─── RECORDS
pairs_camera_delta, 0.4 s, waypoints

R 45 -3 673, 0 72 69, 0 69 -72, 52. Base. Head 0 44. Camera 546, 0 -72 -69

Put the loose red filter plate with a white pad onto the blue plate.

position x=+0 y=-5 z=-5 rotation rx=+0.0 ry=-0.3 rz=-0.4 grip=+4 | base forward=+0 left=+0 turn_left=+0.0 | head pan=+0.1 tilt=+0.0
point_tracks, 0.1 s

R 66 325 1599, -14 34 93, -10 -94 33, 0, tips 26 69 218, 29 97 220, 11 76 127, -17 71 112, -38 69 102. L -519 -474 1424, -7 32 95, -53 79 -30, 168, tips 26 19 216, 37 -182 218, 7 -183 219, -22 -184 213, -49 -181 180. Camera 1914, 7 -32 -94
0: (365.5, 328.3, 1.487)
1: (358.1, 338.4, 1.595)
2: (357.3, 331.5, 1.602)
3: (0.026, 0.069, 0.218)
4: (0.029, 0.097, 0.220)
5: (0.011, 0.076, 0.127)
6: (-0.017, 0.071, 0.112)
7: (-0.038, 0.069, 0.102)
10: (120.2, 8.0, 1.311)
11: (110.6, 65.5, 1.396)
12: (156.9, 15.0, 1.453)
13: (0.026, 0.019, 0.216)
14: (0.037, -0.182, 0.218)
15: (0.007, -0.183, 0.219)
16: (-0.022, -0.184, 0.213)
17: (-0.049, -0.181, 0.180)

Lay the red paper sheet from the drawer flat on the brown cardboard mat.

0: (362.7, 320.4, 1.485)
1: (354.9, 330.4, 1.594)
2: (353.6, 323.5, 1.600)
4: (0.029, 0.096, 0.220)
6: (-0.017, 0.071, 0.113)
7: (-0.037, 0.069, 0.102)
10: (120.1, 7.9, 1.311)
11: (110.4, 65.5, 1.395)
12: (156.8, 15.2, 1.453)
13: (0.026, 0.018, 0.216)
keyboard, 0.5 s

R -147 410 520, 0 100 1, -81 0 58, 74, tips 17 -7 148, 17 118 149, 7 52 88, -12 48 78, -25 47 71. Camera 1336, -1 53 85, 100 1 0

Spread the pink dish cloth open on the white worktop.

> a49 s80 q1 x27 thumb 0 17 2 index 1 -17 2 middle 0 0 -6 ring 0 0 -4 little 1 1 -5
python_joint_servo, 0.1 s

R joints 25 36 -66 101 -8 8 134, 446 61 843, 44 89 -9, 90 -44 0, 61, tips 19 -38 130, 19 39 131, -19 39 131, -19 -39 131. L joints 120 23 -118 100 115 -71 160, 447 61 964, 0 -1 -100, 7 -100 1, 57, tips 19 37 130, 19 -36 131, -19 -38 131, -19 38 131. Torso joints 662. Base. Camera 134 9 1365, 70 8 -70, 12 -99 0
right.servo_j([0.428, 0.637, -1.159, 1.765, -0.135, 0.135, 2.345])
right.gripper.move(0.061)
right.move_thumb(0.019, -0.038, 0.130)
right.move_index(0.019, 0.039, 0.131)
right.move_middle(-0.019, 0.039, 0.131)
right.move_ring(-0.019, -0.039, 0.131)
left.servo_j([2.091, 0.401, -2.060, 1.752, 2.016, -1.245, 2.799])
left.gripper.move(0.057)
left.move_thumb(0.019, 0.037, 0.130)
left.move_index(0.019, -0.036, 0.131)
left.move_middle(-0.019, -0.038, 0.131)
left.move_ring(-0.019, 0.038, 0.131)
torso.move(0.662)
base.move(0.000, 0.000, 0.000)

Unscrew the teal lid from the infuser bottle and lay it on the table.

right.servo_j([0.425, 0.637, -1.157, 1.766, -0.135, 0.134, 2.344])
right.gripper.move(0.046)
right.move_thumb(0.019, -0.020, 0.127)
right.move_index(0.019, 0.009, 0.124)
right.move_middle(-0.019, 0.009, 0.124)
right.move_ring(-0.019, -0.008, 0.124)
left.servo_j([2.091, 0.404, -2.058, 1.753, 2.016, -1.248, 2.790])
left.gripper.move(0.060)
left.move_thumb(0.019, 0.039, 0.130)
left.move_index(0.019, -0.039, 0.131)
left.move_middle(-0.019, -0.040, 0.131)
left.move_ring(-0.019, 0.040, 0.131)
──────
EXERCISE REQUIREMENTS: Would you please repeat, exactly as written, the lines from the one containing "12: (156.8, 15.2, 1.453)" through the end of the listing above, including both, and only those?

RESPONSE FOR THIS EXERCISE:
12: (156.8, 15.2, 1.453)
13: (0.026, 0.018, 0.216)
keyboard, 0.5 s

R -147 410 520, 0 100 1, -81 0 58, 74, tips 17 -7 148, 17 118 149, 7 52 88, -12 48 78, -25 47 71. Camera 1336, -1 53 85, 100 1 0

Spread the pink dish cloth open on the white worktop.

> a49 s80 q1 x27 thumb 0 17 2 index 1 -17 2 middle 0 0 -6 ring 0 0 -4 little 1 1 -5
python_joint_servo, 0.1 s

R joints 25 36 -66 101 -8 8 134, 446 61 843, 44 89 -9, 90 -44 0, 61, tips 19 -38 130, 19 39 131, -19 39 131, -19 -39 131. L joints 120 23 -118 100 115 -71 160, 447 61 964, 0 -1 -100, 7 -100 1, 57, tips 19 37 130, 19 -36 131, -19 -38 131, -19 38 131. Torso joints 662. Base. Camera 134 9 1365, 70 8 -70, 12 -99 0
right.servo_j([0.428, 0.637, -1.159, 1.765, -0.135, 0.135, 2.345])
right.gripper.move(0.061)
right.move_thumb(0.019, -0.038, 0.130)
right.move_index(0.019, 0.039, 0.131)
right.move_middle(-0.019, 0.039, 0.131)
right.move_ring(-0.019, -0.039, 0.131)
left.servo_j([2.091, 0.401, -2.060, 1.752, 2.016, -1.245, 2.799])
left.gripper.move(0.057)
left.move_thumb(0.019, 0.037, 0.130)
left.move_index(0.019, -0.036, 0.131)
left.move_middle(-0.019, -0.038, 0.131)
left.move_ring(-0.019, 0.038, 0.131)
torso.move(0.662)
base.move(0.000, 0.000, 0.000)

Unscrew the teal lid from the infuser bottle and lay it on the table.

right.servo_j([0.425, 0.637, -1.157, 1.766, -0.135, 0.134, 2.344])
right.gripper.move(0.046)
right.move_thumb(0.019, -0.020, 0.127)
right.move_index(0.019, 0.009, 0.124)
right.move_middle(-0.019, 0.009, 0.124)
right.move_ring(-0.019, -0.008, 0.124)
left.servo_j([2.091, 0.404, -2.058, 1.753, 2.016, -1.248, 2.790])
left.gripper.move(0.060)
left.move_thumb(0.019, 0.039, 0.130)
left.move_index(0.019, -0.039, 0.131)
left.move_middle(-0.019, -0.040, 0.131)
left.move_ring(-0.019, 0.040, 0.131)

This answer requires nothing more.